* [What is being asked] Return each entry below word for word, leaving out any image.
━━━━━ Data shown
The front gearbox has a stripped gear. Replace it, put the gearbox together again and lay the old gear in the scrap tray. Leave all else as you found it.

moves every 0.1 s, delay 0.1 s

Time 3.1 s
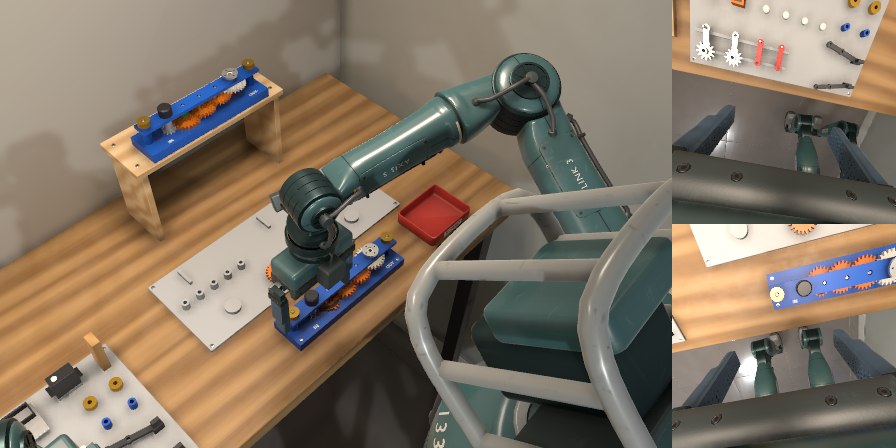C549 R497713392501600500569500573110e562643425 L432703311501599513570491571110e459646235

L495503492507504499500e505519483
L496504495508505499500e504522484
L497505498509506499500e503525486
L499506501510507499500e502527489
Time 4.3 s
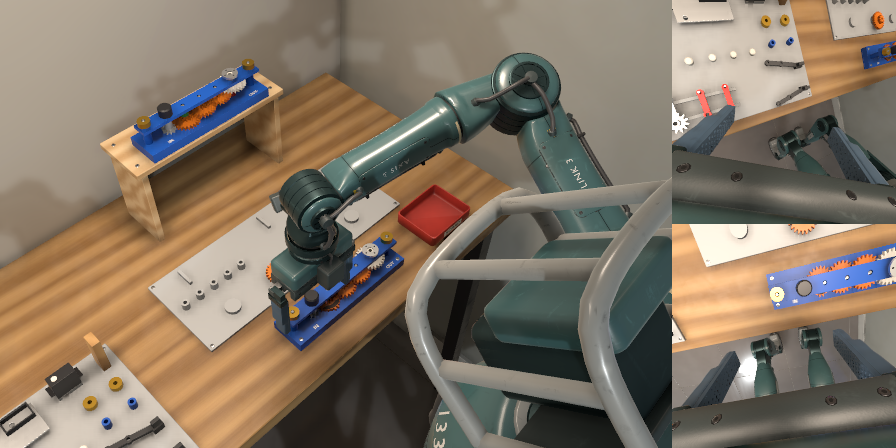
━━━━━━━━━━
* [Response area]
The front gearbox has a stripped gear. Replace it, put the gearbox together again and lay the old gear in the scrap tray. Leave all else as you found it.

moves every 0.1 s, delay 0.1 s

Time 3.1 s
C549 R497713392501600500569500573110e562643425 L432703311501599513570491571110e459646235

L495503492507504499500e505519483
L496504495508505499500e504522484
L497505498509506499500e503525486
L499506501510507499500e502527489
Time 4.3 s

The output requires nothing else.